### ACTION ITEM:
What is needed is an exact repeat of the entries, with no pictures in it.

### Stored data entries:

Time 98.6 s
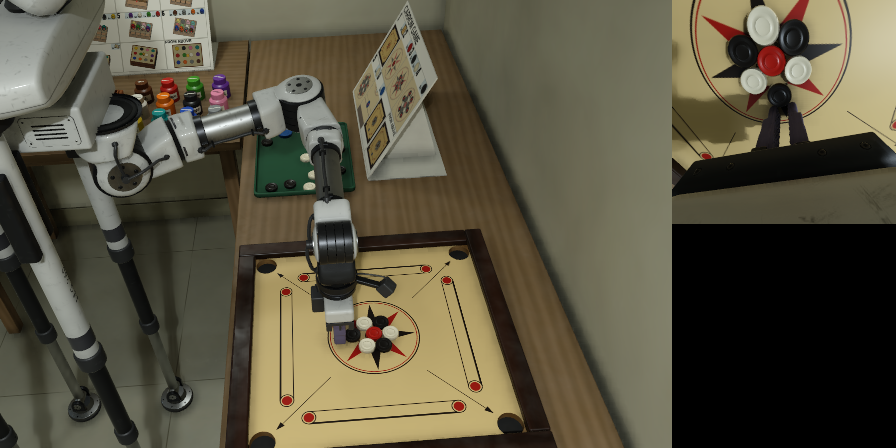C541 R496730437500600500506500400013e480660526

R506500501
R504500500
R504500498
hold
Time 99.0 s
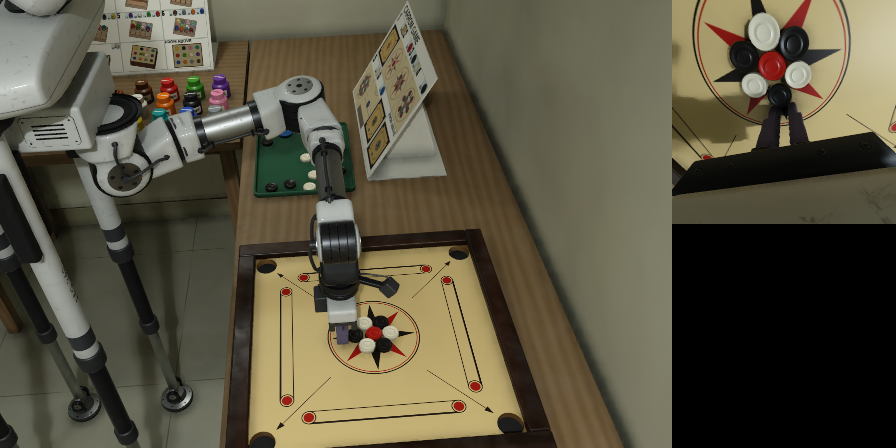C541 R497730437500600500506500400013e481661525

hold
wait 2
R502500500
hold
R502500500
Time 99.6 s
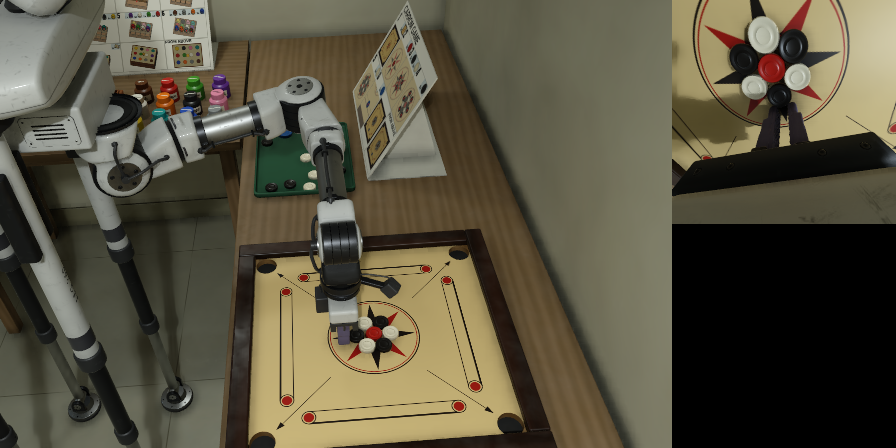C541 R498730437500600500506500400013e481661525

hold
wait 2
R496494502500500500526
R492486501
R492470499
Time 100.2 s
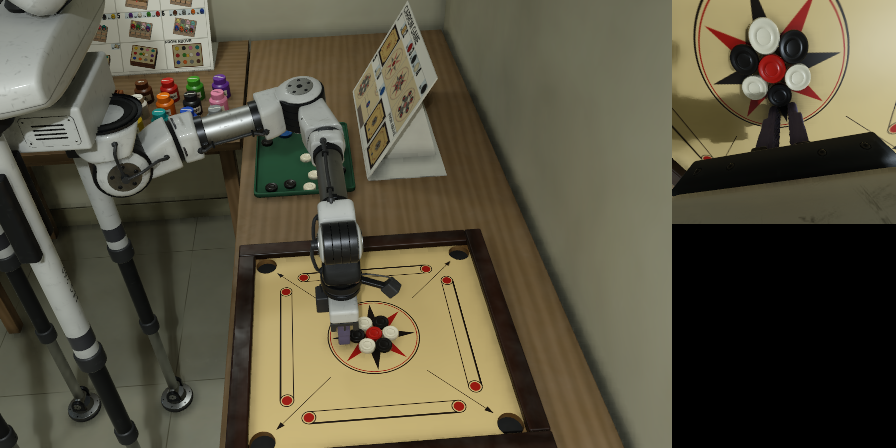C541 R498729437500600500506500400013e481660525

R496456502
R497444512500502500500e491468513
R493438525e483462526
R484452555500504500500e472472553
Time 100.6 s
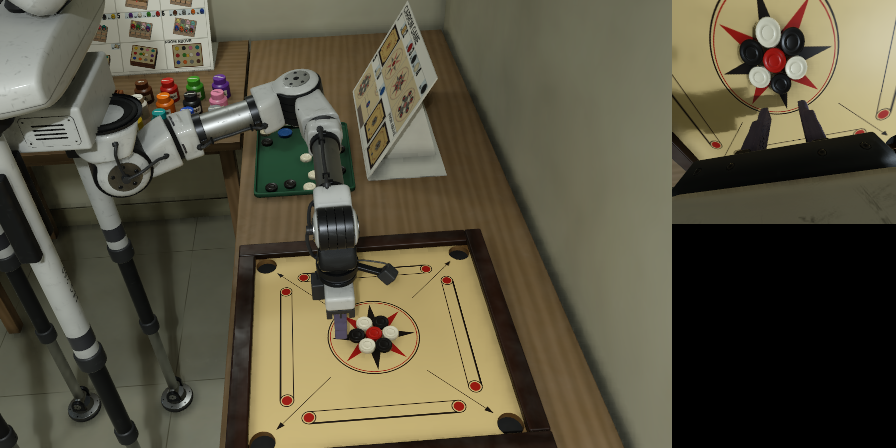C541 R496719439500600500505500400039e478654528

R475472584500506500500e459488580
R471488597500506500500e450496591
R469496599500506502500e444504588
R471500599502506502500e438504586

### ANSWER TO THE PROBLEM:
Time 98.6 s
C541 R496730437500600500506500400013e480660526

R506500501
R504500500
R504500498
hold
Time 99.0 s
C541 R497730437500600500506500400013e481661525

hold
wait 2
R502500500
hold
R502500500
Time 99.6 s
C541 R498730437500600500506500400013e481661525

hold
wait 2
R496494502500500500526
R492486501
R492470499
Time 100.2 s
C541 R498729437500600500506500400013e481660525

R496456502
R497444512500502500500e491468513
R493438525e483462526
R484452555500504500500e472472553
Time 100.6 s
C541 R496719439500600500505500400039e478654528

R475472584500506500500e459488580
R471488597500506500500e450496591
R469496599500506502500e444504588
R471500599502506502500e438504586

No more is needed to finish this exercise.